EdgeCortix Raises Nearly $100M to Push AI to the Edge
- Niv Nissenson
- 7 days ago
- 2 min read

Tokyo-based semiconductor startup EdgeCortix has closed the first tranche of its Series B financing, bringing its total funding to nearly $100 million USD According to a press release. The round drew backing from investors including Yanmar Ventures, Pacific Bays Capital, NTT Finance Corporation, SiC Power, and Aero X Ventures — along with existing supporters such as SBI Investments and GHOVC.

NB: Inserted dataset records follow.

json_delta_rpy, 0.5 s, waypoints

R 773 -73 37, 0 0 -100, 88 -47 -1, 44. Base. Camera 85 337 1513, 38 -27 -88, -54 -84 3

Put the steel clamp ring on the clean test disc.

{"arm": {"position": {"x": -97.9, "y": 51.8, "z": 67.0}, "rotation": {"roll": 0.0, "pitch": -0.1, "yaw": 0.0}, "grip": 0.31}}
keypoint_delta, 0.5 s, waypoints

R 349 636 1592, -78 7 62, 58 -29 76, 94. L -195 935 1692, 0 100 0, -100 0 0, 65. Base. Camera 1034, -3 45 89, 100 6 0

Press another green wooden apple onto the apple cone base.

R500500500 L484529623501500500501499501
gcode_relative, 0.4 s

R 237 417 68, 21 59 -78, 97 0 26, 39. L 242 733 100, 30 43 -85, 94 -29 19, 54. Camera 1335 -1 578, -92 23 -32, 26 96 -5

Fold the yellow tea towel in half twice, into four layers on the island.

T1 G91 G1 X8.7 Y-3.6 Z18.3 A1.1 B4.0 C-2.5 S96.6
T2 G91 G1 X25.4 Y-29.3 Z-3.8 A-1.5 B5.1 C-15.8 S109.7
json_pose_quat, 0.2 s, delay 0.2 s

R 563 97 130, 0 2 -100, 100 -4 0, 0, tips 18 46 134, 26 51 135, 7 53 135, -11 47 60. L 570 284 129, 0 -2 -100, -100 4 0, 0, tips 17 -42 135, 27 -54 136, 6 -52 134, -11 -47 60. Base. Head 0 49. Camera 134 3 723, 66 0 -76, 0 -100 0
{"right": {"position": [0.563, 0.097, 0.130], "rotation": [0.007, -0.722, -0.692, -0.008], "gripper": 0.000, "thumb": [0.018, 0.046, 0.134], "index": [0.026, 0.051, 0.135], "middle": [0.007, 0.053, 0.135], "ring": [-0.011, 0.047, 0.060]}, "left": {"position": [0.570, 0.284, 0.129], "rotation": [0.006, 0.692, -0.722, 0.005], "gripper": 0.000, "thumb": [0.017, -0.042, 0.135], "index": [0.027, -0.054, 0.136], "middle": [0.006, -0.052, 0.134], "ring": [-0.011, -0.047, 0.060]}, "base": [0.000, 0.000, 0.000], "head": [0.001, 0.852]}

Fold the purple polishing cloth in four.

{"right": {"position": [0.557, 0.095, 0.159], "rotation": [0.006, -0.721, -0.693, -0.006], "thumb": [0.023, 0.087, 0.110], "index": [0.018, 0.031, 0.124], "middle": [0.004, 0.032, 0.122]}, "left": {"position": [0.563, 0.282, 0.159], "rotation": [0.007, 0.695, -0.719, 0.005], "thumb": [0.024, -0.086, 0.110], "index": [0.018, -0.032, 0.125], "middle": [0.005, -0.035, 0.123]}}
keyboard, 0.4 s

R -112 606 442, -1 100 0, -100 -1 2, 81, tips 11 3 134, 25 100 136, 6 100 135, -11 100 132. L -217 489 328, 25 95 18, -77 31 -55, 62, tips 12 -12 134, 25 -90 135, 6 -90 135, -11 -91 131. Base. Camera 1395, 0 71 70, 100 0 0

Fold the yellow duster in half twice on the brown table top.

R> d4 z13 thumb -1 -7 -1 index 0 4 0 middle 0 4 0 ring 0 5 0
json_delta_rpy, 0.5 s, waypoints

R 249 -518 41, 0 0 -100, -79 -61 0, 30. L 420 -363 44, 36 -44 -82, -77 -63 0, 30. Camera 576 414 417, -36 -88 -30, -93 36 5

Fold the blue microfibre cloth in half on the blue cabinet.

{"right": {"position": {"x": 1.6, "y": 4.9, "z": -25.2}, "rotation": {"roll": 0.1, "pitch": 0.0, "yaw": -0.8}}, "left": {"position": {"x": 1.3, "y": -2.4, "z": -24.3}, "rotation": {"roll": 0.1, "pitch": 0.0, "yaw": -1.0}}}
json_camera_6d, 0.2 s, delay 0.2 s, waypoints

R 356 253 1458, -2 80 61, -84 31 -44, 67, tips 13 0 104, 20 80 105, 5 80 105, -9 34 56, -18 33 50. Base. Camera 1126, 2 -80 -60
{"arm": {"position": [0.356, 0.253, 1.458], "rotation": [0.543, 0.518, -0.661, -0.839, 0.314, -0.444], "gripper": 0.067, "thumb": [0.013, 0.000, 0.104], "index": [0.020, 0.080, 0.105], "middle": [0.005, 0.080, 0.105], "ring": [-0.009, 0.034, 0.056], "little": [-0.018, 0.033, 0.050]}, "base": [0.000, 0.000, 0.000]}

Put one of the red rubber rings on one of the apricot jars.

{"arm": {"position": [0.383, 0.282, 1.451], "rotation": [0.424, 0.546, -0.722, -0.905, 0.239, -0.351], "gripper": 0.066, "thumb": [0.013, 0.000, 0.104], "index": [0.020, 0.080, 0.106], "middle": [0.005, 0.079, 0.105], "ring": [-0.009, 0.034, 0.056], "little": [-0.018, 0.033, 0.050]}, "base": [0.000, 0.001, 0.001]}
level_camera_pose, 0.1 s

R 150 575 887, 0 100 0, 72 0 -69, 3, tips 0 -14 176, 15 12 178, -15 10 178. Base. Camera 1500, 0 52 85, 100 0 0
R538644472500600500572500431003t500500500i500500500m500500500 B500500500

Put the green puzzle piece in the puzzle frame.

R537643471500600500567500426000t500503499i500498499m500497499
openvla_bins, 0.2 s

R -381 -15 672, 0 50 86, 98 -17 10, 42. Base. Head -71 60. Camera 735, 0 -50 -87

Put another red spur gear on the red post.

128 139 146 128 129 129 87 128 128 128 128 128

The company, founded in 2019, specializes in energy-efficient AI processors designed for the “edge” — meaning devices and systems that run AI locally, closer to where data is generated, rather than in remote cloud data centers.
Why Edge Computing Matters
For years, AI breakthroughs have been framed in terms of cloud computing: powerful servers in distant data centers crunching vast amounts of data. But cloud has limits:
Latency — Sending data back and forth introduces delays. In autonomous driving or emergency medicine, even milliseconds can be too long.
Connectivity — Cloud AI depends on stable internet access. In disaster zones, remote areas, or secure environments, that’s not always possible.
Security & Privacy — Streaming sensitive data to the cloud can create vulnerabilities; local edge AI allows processing to stay on-device.
That’s where edge computing comes in. By embedding specialized chips like EdgeCortix’s SAKURA line directly into vehicles, drones, or cameras, AI systems can process data instantly and independently. This makes edge AI critical for:
Autonomous vehicles — A car can’t wait for a cloud server to decide whether to brake.
Defense and aerospace — Secure, mission-critical environments often restrict cloud access.
Emergency response — From disaster zones to hospitals, AI at the edge enables continued operation even when networks fail.
Still, edge AI has important limitations. Its computing power can’t match the scale of cloud clusters, meaning highly complex AI workloads will remain cloud-bound. And while edge devices can run offline, some use cases will always require connectivity for updates, coordination, and large-scale processing.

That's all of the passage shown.